Carbon nitride modified hexagonal boron nitride interface as highly efficient blue LED light-driven photocatalyst

Abstract

Hexagonal boron nitride (BN) nanomaterials that possess an extensive specific surface area, negatively charged properties, high thermal conductivity, and excellent chemical characteristics, have significant advantages for water purification and energy storage. They are typically considered as potential catalysts due to their wide tunable bandgap. Here, carbon nitride (CN) modified BN (CMBN), which facilitated the formation of new CNB bonds, was successfully synthesized using a facile hydrothermal-calcination synthesis strategy.
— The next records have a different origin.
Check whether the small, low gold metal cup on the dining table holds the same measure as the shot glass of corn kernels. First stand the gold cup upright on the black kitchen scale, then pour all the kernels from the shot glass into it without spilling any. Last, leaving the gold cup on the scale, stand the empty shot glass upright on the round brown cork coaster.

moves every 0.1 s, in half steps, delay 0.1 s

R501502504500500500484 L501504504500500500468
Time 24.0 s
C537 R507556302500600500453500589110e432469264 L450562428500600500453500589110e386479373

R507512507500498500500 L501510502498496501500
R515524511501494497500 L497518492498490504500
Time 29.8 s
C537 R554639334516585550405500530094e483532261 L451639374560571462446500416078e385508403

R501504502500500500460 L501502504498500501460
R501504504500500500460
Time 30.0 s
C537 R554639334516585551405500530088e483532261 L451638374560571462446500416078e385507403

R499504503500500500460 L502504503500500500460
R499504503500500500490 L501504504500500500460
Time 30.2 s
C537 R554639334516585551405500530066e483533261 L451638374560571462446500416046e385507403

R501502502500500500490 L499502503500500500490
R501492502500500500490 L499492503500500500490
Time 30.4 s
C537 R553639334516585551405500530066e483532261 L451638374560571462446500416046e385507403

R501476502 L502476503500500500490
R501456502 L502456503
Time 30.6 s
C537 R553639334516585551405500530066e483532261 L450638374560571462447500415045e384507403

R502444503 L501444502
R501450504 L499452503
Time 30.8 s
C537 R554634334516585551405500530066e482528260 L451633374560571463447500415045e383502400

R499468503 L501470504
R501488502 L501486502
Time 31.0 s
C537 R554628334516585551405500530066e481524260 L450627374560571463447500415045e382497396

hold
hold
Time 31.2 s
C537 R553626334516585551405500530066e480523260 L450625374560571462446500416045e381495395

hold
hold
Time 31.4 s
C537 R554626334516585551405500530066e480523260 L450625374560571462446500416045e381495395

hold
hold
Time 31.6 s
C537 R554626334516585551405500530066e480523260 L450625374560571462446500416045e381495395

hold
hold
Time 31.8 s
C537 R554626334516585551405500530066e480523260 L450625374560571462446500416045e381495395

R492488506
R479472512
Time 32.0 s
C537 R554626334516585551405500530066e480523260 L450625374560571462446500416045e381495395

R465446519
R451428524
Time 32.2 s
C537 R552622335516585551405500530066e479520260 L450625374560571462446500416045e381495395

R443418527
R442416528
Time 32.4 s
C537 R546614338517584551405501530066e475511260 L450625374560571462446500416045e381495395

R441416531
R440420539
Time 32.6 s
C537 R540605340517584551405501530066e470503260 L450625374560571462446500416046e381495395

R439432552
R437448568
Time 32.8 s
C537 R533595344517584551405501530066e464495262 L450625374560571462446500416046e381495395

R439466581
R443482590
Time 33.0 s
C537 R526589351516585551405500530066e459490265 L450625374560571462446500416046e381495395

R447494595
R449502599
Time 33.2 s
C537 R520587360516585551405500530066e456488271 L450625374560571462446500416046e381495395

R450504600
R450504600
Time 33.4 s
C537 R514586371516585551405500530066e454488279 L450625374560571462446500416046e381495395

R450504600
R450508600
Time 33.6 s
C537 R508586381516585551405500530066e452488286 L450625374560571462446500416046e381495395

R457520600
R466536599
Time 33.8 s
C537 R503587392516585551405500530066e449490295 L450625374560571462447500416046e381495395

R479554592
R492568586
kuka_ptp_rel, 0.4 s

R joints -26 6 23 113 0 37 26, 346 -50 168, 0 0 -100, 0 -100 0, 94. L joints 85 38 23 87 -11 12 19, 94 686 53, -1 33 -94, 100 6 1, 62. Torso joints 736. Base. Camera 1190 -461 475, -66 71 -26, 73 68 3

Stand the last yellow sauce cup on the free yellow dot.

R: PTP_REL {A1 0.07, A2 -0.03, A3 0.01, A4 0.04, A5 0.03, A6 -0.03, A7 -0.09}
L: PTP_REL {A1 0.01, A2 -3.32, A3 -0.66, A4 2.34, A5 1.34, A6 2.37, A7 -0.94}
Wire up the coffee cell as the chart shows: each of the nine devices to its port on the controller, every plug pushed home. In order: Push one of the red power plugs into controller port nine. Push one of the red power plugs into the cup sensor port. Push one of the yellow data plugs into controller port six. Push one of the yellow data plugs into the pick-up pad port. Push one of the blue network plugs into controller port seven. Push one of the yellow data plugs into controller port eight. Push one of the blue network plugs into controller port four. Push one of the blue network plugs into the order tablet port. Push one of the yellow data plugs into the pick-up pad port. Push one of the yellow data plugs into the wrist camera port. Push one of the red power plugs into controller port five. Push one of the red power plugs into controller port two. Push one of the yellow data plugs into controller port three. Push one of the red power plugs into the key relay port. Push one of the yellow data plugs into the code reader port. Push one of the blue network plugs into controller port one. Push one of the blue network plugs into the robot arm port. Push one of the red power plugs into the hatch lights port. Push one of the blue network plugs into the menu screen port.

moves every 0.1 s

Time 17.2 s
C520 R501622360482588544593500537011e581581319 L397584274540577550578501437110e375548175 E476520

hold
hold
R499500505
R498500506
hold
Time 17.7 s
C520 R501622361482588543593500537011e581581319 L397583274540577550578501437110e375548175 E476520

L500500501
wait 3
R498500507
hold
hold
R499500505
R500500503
Such highly active bonds made the photocatalyst responsive to a wider range of wavelengths (e.g., ultraviolet to visible blue light), while significantly enhancing photocatalytic activity toward the degradation of enrofloxacin (ENFX). A 3-CMBN sample exhibited 39.3 times, and 2.4 times, higher photocatalytic properties than that of pristine BN and CN, respectively. The remarkable response of 5, 5-dimethyl-1-pyrrolidone-N-oxyl (DMPOX) was investigated through electron spin resonance spectroscopy (EPR) with 3-CMBN, which indicated higher oxidability than BN and CN under blue LED irradiation. Reactive species scavenging experiments revealed that the photodegradation of ENFX was dominated by electron holes and O2−. Moreover, the byproducts of ENFX were detected by HPLC-Q-TOF and GC–MS, probable pathways toward these byproducts were deduced, and repeated tests confirmed good stability. These results provided a new strategy to guide the enhanced design of advanced photocatalysts with active chemical bonding species, which can be applied to environmental remediation.